DaWolf has asked for the wisdom of the Perl Monks concerning the following question:

Greetings, fellas.

I'm trying to write a Win32 Multiple Search script using WWW::Search.

So I guess I'd do it like this:
#!/usr/bin/perl -w require WWW::Search; while ($term = <>) { chomp $term; @se = ('AltaVista, Excite, Infoseek, Lycos'); foreach $se (@se) { $search = new WWW::Search('$se'); $search->native_query(WWW::Search::escape_query($term)); print "\n\nResults from $se :\n\n"; while ($result = $search->next_result()) { print $result->url, "\n"; } } }
Well the problem here - as the experienced brothers probably already seen - it's that $se is not parsed, so it trys to run literally $search = new WWW::Search('$se'), instead of $search = new WWW::Search('AltaVista'), for an example.

If I try it with double quotes or no quotes at all I still receive an error.
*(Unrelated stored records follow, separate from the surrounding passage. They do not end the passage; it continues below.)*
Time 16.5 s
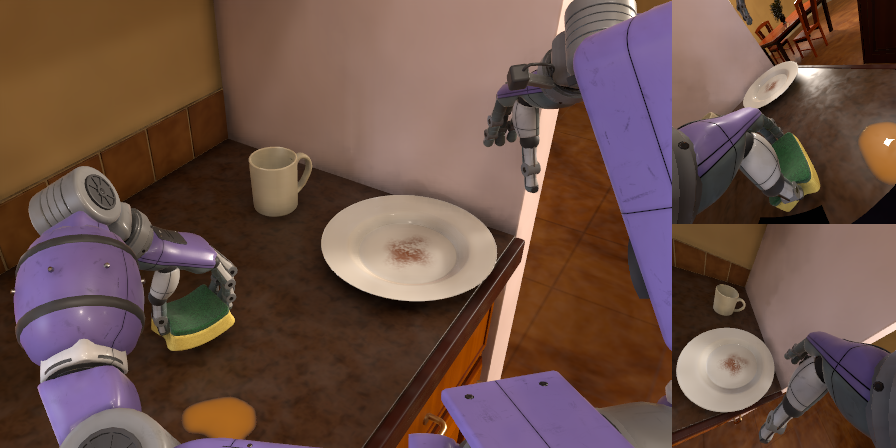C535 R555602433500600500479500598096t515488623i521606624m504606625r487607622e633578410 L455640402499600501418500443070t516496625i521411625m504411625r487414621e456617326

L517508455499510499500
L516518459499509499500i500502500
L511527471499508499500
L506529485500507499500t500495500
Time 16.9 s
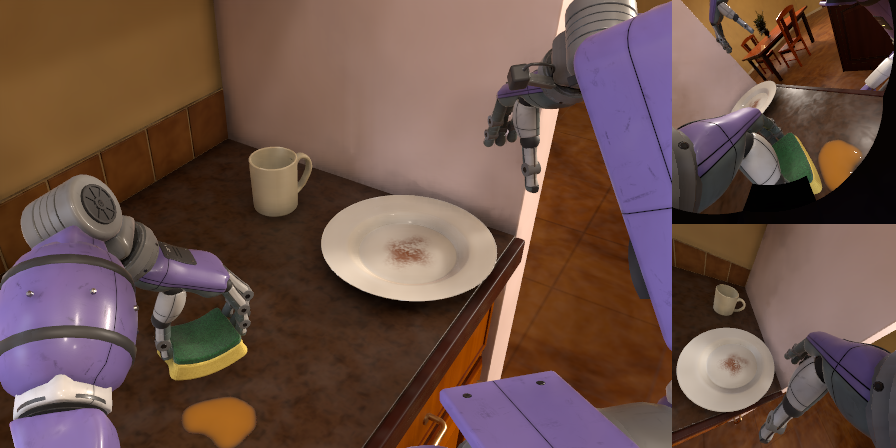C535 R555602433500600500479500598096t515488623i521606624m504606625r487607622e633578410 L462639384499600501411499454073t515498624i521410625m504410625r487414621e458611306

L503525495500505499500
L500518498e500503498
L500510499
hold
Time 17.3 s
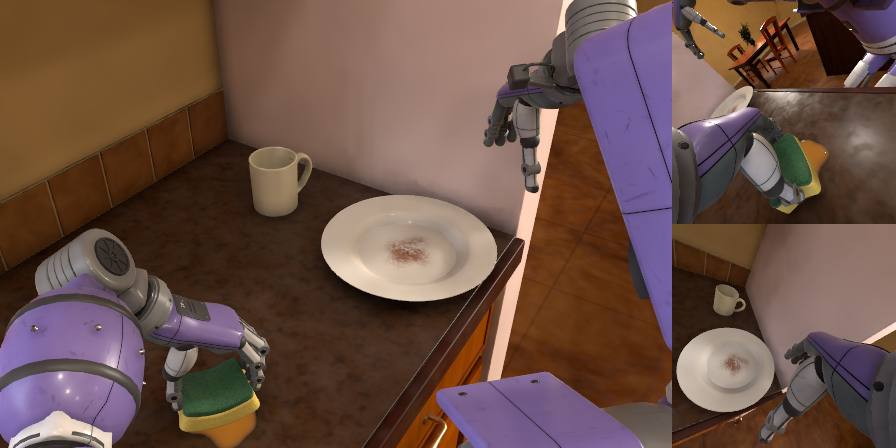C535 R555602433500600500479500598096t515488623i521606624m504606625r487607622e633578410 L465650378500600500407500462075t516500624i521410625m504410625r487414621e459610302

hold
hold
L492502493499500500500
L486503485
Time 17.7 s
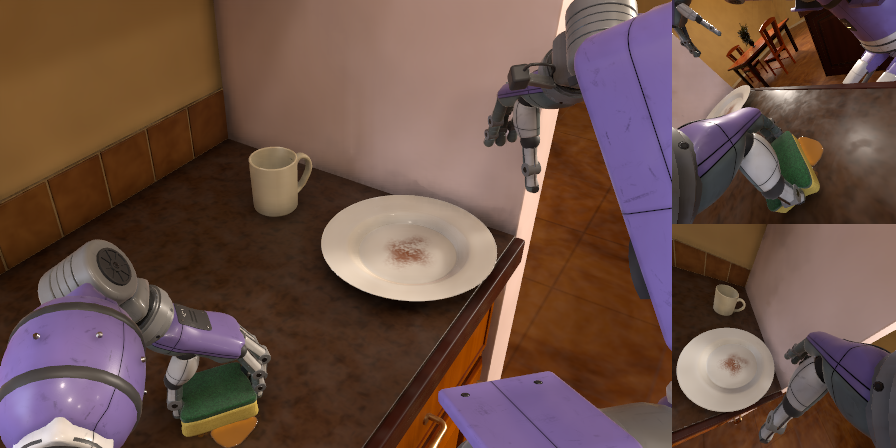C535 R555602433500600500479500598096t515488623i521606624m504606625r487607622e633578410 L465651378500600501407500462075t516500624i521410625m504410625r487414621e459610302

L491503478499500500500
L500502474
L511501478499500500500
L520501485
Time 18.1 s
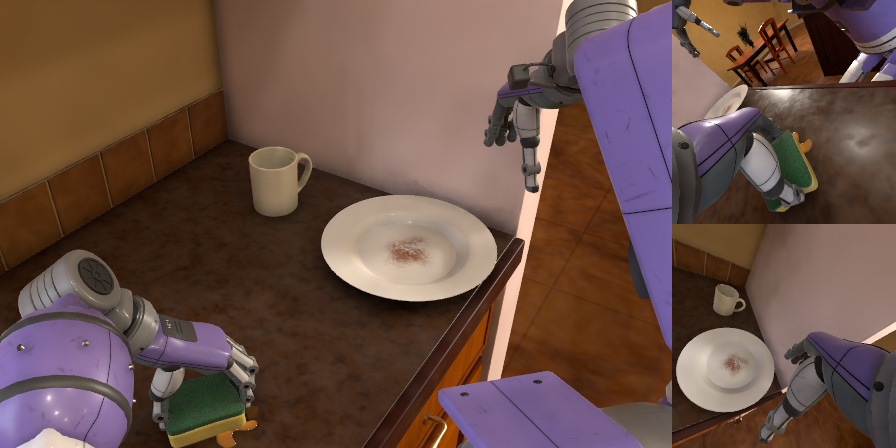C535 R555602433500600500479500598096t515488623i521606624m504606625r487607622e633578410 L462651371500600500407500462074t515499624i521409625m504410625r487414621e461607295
How can I solve this? I guess it's pretty simple, but I'm stucked. My best guesses would be using eval or q// but I couldn't make it work with these solutions either.

TIA,

my ($author_nickname, $author_email) = ("DaWolf","erabbott\@terra.com.br") if ($author_name eq "Er Galvão Abbott");

Replies are listed 'Best First'.
Re: Making a WWW::Search loop
by gav^ (Curate) on May 07, 2002 at 21:11 UTC
    You probably meant:
    @se = ('AltaVista', 'Excite', 'Infoseek', 'Lycos'); $search = new WWW::Search($se);
    You might want to consider running it under use strict and changing it to:
    foreach my $se (qw(AltaVista Excite Infoseek Lycos)) { my $search = new WWW::Search($se); # etc
    Hope this helps...

    gav^

Re: Making a WWW::Search loop
by Kanji (Parson) on May 07, 2002 at 21:13 UTC

    If that's cut n' pasted, you're setting @se to be one long string of comma seperated SEs, when you probably meant to do ...

    @se = ('AltaVista', 'Excite', 'Infoseek', 'Lycos'); # or @se = qw(AltaVista Excite Infoseek Lycos);

    After which, the double-quoting (or better yet, no quoting: new WWW::Search($se)) method should work.

        --k.


Re: Making a WWW::Search loop
by particle (Vicar) on May 07, 2002 at 21:10 UTC
    use double quotes... or better yet, no quotes at all.
    $search = new WWW::Search($se);</code>

    Update: i'm sorry, why doesn't it work without quotes? what's the error?

    Update 2: unstrike the first bit, combine it with @se = ('AltaVista', 'Excite', 'Infoseek', 'Lycos'); and you're set. actually, throw in a little strict and warnings, and you shouldn't run into this very often.